I love design and art. I’m good at it. At least I was before I quit to take care of my kids and became a full time special needs parent, but I had quit singing back in college except for the shower, some choir and specials at my home church. I refocused myself on my major classes and left music behind.

The reason for the switch in focus and the loss of something so very precious to me came down to one teacher, one phrase, and one moment I just couldn’t overcome.

During my freshman year, I took a piano class and a voice class. The piano class was amazing. I learned so much, I left class every day wanting to practice and get better, and I did. The voice class, though, was a struggle.

The first couple of class periods were used for a kind of audition, a chance for the instructor to hear everyone’s voice so he knew what he was working with. I was more nervous than usual because it was a small class in a small room, queue shy girl panic. I was shaky and pitchy, I knew that, but I was not expecting to hear what he said. He told me, while shaking his head, I sounded like a bad country music singer, but maybe he could fix that. While I tried to process what he said, he then began a monologue about how so many of us must have sang for small home churches or schools and were told we were good singers pretty much just because there wasn’t much else to choose from. He intended to help us either improve or give up singing. I struggled with every assignment. He was teaching classical method, and I didn’t like the changes he was making. With shaken confidence and a lack of desire to sing the way he wanted me to sing, I dreaded the class and by the end gave up singing almost entirely.

This post isn’t about my voice or whether or not I could have ‘made it.’ It’s about the fact that I never tried to pursue music in any way going forward because I believed him. That one sentence. The words that followed. I believed him over every other positive word, every other person telling me I should sing. I decided my voice wasn’t anything special, that I had just been a big fish in a small pond, and that I didn’t have what it took to keep singing outside of my little pond.
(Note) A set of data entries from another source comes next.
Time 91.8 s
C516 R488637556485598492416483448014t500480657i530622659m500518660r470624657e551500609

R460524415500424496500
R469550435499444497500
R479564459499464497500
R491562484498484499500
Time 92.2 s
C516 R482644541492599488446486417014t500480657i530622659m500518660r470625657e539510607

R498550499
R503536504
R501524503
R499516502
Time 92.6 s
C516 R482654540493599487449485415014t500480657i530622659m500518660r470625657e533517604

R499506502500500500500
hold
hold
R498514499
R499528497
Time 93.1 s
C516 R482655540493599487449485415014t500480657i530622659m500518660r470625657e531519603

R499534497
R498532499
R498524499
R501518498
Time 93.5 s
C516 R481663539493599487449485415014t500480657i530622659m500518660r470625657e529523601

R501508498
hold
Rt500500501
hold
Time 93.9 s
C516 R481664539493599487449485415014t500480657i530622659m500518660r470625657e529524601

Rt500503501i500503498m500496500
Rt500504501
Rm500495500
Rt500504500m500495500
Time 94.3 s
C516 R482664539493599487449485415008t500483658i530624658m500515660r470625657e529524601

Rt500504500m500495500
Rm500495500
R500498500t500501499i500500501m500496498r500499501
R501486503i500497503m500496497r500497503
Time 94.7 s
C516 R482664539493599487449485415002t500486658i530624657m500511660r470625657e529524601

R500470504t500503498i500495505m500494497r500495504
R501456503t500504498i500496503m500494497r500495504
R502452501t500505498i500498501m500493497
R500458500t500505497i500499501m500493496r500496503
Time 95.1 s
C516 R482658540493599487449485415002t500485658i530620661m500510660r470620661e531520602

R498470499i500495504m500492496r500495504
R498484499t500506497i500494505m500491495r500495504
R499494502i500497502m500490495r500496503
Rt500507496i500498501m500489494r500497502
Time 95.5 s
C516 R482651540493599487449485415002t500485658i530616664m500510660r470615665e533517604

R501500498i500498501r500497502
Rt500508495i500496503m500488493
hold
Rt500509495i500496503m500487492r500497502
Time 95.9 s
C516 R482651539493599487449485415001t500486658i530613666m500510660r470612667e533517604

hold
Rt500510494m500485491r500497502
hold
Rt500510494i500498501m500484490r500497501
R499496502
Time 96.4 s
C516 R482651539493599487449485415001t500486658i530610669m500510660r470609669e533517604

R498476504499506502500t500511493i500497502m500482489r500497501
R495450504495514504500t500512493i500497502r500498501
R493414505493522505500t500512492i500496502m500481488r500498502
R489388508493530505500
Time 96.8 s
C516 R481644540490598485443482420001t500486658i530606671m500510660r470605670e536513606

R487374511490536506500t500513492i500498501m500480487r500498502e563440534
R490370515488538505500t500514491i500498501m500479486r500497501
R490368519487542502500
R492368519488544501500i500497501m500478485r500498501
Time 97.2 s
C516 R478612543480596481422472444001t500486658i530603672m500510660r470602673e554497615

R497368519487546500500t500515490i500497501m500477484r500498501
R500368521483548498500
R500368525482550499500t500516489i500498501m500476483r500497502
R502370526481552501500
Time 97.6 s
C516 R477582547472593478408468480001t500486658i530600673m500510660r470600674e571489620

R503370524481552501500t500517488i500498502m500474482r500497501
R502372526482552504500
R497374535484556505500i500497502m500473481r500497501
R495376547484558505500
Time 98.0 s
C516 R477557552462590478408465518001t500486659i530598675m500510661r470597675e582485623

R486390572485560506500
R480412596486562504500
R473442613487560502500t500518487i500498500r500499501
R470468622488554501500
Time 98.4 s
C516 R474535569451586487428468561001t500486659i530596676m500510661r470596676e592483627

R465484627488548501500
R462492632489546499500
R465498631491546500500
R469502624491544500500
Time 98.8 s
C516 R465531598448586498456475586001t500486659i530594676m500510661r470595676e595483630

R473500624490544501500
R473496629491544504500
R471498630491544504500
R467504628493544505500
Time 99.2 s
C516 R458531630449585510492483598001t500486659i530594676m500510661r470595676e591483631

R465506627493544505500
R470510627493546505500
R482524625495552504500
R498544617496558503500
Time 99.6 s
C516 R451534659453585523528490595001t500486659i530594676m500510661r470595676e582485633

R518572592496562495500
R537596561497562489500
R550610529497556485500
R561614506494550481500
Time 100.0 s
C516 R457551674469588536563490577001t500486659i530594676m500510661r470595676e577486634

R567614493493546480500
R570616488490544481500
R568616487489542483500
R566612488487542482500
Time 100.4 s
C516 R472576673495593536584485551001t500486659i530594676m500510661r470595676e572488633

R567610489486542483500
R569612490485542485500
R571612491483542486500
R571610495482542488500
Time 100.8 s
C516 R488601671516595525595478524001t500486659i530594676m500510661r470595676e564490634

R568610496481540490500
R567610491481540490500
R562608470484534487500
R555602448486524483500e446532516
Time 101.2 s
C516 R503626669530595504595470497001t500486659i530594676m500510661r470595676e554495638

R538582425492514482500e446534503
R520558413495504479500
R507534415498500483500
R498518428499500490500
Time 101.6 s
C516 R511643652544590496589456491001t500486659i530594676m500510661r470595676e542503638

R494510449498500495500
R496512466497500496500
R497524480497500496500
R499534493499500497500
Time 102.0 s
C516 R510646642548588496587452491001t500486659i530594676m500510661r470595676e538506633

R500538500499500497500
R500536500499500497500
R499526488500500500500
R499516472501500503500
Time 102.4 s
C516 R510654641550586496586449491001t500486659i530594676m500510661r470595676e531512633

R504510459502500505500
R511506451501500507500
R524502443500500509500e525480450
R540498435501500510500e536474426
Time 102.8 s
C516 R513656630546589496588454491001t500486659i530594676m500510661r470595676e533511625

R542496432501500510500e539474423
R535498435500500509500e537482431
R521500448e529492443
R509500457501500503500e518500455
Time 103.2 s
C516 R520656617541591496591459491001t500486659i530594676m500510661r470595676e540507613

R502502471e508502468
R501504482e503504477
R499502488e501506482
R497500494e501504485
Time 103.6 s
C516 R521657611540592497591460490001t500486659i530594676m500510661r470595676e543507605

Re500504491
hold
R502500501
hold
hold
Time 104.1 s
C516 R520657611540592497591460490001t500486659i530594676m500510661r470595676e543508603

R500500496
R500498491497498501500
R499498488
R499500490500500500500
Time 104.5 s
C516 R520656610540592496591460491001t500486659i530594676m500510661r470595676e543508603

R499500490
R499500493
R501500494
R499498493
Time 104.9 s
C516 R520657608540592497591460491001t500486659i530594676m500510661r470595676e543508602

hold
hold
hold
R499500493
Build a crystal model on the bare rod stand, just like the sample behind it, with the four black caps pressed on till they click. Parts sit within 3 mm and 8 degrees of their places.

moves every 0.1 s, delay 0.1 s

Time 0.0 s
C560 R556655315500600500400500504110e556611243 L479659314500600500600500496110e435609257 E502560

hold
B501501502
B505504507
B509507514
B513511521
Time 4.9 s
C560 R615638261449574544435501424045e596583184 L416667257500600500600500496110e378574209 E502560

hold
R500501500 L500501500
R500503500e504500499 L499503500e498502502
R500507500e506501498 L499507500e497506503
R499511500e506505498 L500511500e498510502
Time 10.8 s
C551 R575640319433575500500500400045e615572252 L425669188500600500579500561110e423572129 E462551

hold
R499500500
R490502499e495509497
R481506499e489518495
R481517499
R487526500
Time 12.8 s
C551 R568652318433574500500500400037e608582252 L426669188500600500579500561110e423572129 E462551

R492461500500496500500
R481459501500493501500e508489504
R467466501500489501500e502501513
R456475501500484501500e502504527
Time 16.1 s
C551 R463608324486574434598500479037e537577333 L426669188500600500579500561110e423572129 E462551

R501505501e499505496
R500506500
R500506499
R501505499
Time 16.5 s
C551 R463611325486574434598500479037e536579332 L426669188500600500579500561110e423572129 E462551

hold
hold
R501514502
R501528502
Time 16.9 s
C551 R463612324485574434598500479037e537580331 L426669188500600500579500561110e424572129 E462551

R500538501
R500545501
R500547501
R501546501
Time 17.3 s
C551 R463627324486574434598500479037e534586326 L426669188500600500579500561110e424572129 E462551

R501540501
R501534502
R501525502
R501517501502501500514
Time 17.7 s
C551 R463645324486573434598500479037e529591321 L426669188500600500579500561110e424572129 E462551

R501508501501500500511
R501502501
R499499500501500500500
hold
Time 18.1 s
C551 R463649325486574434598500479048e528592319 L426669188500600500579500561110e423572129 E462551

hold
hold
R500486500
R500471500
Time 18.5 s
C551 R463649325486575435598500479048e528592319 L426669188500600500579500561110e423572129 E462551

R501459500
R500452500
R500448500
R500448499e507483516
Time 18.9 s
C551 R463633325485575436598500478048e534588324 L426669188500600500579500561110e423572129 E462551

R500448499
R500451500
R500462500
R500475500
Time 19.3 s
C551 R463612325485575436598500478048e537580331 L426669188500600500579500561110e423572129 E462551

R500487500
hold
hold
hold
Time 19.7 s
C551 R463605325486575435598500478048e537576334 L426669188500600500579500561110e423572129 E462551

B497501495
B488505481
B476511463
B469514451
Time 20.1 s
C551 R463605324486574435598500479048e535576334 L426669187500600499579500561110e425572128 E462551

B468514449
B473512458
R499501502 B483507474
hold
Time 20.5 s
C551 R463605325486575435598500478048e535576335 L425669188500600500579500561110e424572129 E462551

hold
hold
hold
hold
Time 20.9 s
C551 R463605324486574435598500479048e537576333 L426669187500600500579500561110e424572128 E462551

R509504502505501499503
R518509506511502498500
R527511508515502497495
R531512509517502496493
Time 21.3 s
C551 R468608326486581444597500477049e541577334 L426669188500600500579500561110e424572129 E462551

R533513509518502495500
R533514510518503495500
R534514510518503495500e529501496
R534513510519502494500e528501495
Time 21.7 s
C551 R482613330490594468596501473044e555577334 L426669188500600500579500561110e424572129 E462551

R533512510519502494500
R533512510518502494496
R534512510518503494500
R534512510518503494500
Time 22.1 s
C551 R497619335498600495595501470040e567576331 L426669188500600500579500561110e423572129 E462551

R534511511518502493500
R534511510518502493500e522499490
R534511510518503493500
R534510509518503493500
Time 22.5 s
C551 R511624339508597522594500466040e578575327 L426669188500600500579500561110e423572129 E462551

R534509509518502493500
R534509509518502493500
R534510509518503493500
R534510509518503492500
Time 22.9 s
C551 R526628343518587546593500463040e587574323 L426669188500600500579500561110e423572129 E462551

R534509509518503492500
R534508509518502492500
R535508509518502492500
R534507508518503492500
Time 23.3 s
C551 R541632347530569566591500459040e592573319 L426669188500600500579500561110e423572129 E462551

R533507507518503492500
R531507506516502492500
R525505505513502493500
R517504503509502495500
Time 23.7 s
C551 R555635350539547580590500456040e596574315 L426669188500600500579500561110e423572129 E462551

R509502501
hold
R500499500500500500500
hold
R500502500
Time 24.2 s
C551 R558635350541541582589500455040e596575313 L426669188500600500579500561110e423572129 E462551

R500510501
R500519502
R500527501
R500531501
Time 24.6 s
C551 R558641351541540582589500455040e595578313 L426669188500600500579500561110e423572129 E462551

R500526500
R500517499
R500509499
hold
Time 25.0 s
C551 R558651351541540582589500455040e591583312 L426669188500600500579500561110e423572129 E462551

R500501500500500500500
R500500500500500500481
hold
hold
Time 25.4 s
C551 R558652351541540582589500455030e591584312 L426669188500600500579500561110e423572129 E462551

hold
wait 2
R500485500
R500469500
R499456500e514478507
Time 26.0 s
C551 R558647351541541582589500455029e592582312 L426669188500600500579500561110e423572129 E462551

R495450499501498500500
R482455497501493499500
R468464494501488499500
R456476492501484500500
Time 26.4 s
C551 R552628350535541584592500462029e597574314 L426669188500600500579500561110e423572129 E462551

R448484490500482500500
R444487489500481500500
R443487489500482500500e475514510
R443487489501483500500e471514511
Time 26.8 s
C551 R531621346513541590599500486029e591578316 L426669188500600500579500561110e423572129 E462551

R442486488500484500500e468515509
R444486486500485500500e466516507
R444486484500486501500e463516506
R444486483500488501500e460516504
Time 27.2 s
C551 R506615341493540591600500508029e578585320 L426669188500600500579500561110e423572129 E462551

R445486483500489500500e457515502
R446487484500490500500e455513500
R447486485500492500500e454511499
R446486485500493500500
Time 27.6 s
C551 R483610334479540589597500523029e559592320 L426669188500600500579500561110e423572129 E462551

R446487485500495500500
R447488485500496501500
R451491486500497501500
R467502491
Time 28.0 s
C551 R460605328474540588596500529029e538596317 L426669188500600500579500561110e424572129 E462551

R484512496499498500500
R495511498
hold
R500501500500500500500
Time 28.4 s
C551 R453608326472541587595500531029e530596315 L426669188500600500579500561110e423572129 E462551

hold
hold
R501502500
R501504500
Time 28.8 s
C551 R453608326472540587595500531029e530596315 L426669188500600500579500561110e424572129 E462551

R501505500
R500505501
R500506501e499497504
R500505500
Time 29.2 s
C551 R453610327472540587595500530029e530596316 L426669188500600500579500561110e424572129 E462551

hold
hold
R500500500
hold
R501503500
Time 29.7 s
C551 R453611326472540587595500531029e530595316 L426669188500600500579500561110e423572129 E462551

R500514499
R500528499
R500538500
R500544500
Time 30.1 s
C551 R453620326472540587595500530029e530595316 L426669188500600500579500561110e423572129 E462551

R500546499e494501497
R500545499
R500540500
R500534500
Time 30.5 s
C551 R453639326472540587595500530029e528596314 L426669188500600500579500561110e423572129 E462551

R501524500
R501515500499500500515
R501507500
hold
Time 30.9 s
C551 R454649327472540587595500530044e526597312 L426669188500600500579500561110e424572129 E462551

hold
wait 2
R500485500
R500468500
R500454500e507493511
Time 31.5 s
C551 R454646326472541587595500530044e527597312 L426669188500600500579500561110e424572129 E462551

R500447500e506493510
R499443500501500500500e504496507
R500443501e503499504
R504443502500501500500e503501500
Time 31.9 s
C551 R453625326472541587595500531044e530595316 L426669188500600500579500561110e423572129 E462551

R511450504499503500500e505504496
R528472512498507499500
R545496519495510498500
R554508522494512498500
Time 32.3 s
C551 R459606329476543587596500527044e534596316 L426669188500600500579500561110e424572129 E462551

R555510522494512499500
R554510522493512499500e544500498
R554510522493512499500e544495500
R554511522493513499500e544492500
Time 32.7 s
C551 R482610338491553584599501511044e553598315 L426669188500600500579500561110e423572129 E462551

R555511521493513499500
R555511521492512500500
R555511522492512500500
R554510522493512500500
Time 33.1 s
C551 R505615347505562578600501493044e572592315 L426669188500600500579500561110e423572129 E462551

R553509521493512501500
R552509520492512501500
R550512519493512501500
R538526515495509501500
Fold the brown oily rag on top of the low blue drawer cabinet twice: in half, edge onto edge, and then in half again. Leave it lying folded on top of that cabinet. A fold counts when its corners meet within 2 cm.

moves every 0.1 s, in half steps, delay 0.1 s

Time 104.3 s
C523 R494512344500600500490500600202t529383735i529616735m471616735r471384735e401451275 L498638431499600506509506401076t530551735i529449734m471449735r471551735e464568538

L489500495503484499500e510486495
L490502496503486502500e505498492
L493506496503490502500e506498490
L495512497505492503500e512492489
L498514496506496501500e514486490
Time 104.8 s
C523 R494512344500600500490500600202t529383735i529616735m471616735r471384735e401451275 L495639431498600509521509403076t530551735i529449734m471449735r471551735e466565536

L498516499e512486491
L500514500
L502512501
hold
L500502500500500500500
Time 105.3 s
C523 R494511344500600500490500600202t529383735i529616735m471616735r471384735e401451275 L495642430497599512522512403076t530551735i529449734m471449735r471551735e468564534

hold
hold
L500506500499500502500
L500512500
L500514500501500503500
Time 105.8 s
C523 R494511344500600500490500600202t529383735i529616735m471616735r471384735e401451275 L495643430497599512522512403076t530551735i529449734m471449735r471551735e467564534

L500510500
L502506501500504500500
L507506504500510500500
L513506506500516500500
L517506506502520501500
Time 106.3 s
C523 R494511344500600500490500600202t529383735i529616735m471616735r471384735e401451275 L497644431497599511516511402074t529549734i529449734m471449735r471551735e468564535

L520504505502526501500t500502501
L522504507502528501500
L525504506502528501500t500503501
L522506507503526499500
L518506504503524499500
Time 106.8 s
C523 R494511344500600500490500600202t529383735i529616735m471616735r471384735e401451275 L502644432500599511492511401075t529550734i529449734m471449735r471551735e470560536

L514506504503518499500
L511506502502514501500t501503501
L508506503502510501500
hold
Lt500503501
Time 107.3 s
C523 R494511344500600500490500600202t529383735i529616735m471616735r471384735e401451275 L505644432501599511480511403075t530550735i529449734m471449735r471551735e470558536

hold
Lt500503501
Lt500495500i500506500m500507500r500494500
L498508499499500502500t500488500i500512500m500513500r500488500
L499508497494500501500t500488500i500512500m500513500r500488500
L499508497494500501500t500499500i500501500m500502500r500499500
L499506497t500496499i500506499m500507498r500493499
No more auditions. No more volunteering to sing every opportunity I had. I only sang with friends for fun, in the shower, and in my home church choir and a few specials when I was asked. It was so rare, I can still remember my oldest son, at least ten at the time, walking into the kitchen while I was singing, and with a surprised look on his face said, “Mom, you can sing.”

As a juxtaposition, the admissions counselor I spoke of earlier, he was my freshman drawing instructor. He’s one of those people whose gift for teaching is evident the moment you meet him. He could essentially tell you your work was garbage (although he would never actually say that) in a way that encouraged you to learn from it and inspired you to to work harder and do better. No unnecessary flattery. Just positive instruction that lead all of his students to be better artists. I don’t think I ever heard any of his students say they didn’t love him as their professor. I left music behind to continue improving in art and design. Looking back, I believe it all boiled down to the one dream crushing instructor and the one dream building instructor.

During a time when my support system was changing, when I was having to grow away from my family and friends, when I had to begin to build my own internal support system, truly believe in my own abilities and base my confidence on that belief, there was a voice that shook that unstable foundation and changed the course of my life.

I don’t know if anything would have been different for me had I chosen a different school, a different major, had different instructors, or hadn’t taken what he said to heart. There would have been other discouraging people along that road for sure, and I don’t know that I would have been strong enough to withstand their discouragement either. There’s a pattern in my life of confidence lost, faith shaken, and life altered, and to follow a dream and truly succeed, you have to be able to push through the negative voices and trust your own. The purpose of this post, though, is to share just how big an influence our words can have.

I don’t know where that instructor is now. I’m pretty sure he doesn’t remember me or what he said to me. I can guarantee it doesn’t keep him up at night. But, it is still with me. I can still hear his words as if he had spoken them yesterday.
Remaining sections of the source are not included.